Take this week’s revelation that Keith Gill, aka Roaring Kitty, has purchased 6.6% of the outstanding shares of online pet supply company Chewy CHWY. When we recommended this stock on May 30, 2024, we never imagined that Gill was also a buyer.
It’s possible that Gill will attempt to sway GameStop GME shareholders into buying Chewy. Expect Gill to present his thesis via a YouTube livestream, and posts on X and Reddit. Thanks to GameStop, we already understand the focused power of retail traders. It’s possible that Gill could now persuade retail traders to focus on Chewy.
Chewy is the superior investment, though this is faint praise. If Gill can convince his followers to swap GameStop for Chewy, he’d be doing them — and us — a big favor.
We recently traded GameStop, and our full game plan was laid out here. When our first profit target of $31 was reached, the stop was raised to $23, as stated in the plan. Then GameStop retreated to $23, resulting in a profit on one-third of the trade, and breakeven on the rest.

We’re rolling the GameStop proceeds into Chewy, augmenting our initial position in that stock.
Here’s why:
It’s my belief that Gill was unhappy with last week’s GameStop investors’ meeting. After the June 17, 2024, meeting, which sent shares tumbling, he posted a picture of tennis legend John McEnroe on X.
McEnroe’s famous line? Shouting at the umpire, “You can not be serious!”
Soon after, he posted a picture of a forlorn Bruno, a character from the Disney film "Encanto."
Then he went silent, until he posted a picture of a dog late last week. That post led many investors to correctly guess that Chewy was his next pick, and caused the stock to soar.
How high could Chewy rise? If Gill announces a YouTube livestream, as he did with GameStop on June 7, 2024, I wouldn’t be surprised to see Chewy trade in the $40s. Chewy reached $39 on Thursday, when traders correctly connected his latest X post to the stock (red arrow).

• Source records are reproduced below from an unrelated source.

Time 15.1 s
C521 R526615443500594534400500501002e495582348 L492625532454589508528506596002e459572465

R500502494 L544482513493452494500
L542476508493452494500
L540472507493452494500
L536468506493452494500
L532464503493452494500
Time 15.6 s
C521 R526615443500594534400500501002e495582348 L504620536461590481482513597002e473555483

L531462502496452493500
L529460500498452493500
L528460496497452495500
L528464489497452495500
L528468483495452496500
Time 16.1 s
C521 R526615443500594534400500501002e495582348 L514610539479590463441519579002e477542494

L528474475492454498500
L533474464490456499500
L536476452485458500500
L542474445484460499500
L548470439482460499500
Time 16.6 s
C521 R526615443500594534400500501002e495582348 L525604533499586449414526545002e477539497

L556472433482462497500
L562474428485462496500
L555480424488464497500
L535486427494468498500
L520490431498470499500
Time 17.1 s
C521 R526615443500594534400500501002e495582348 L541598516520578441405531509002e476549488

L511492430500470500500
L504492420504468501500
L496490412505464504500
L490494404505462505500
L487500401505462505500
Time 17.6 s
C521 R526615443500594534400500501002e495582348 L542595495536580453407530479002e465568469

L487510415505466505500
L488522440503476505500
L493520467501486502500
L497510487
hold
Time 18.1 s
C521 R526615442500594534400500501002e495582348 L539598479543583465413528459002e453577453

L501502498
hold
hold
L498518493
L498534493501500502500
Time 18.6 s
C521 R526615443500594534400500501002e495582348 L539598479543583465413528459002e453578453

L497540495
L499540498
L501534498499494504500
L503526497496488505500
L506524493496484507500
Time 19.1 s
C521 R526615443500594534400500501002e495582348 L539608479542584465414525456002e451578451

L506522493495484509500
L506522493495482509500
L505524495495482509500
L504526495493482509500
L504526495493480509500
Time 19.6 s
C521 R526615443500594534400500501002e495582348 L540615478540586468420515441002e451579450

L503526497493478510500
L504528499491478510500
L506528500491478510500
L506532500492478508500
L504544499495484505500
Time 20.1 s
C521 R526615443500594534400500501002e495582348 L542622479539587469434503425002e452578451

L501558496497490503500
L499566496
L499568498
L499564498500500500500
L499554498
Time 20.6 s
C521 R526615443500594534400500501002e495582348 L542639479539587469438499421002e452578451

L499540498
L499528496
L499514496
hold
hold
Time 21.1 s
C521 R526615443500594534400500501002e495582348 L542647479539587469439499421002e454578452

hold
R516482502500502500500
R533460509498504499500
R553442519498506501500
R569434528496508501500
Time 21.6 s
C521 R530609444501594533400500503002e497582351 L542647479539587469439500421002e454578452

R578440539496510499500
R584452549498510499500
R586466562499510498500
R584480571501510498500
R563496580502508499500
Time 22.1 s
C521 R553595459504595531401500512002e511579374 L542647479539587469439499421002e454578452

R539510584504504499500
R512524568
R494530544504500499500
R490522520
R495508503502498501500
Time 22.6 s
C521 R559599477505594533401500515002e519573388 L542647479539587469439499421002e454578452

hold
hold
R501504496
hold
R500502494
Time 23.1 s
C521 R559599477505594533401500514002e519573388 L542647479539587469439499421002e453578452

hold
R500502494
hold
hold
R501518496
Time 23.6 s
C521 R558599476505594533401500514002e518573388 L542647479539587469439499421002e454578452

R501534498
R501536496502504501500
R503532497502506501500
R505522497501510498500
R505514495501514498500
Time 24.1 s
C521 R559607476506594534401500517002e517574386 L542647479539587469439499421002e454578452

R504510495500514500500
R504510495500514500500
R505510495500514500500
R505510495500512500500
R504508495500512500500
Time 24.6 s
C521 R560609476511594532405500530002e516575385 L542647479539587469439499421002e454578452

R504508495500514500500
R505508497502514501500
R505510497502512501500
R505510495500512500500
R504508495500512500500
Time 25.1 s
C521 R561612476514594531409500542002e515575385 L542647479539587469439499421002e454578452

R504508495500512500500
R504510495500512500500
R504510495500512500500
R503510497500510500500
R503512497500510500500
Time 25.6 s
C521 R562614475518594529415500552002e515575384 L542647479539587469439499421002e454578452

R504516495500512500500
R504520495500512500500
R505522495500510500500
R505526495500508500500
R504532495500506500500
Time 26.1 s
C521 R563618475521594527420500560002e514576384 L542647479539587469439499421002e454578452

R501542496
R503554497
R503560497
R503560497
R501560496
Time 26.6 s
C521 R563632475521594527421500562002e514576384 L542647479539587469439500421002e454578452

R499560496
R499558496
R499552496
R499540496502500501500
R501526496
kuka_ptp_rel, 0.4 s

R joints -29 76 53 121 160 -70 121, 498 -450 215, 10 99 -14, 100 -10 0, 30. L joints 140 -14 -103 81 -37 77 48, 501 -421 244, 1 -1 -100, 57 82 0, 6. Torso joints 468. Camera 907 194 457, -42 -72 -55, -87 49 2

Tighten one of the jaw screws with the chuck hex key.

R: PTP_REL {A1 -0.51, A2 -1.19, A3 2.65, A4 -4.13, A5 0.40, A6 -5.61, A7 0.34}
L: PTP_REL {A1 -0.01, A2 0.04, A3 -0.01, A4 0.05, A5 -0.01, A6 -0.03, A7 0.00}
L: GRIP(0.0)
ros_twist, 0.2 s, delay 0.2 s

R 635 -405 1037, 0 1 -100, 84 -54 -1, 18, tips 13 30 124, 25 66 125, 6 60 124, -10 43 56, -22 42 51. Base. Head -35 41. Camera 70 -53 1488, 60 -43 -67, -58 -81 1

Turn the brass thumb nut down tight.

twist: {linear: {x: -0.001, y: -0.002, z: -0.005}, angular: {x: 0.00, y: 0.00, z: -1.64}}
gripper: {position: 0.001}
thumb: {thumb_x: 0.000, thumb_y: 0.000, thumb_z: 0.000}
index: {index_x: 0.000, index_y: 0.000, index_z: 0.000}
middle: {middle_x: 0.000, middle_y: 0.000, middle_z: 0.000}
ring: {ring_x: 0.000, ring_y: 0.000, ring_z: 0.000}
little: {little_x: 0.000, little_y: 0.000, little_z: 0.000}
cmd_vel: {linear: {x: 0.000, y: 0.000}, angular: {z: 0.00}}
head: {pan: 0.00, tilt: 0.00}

To compare these two names, let’s analyze their outstanding shares. GameStop has 426 million shares outstanding, versus 436 million for Chewy. That’s a fairly equal number of shares, but those two numbers are moving in opposite directions.
GameStop, in an effort to raise money, recently dumped an additional 120 million shares on the market. While this move provides GameStop with an impressive war chest, it also dilutes the outstanding shares. Ultimately, this will make it harder for the shares to rise, since each share now represents a smaller piece of the company.

Meanwhile, Chewy is moving in the opposite direction by actually reducing its number of shares outstanding. The company recently purchased 17.5 million shares from Chewy’s largest shareholder, BC Partners Advisors, thus removing them from the open market. By lowering its share count, Chewy is creating a more favorable environment for shareholders.
To put it simply, one company sees enough value in its own shares to buy them, while the other is destroying shareholder value by selling them. That’s a pretty stark difference, and one that could push retail investors away from GameStop, and toward Chewy.
At the time of publication, Ponsi was long CHWY.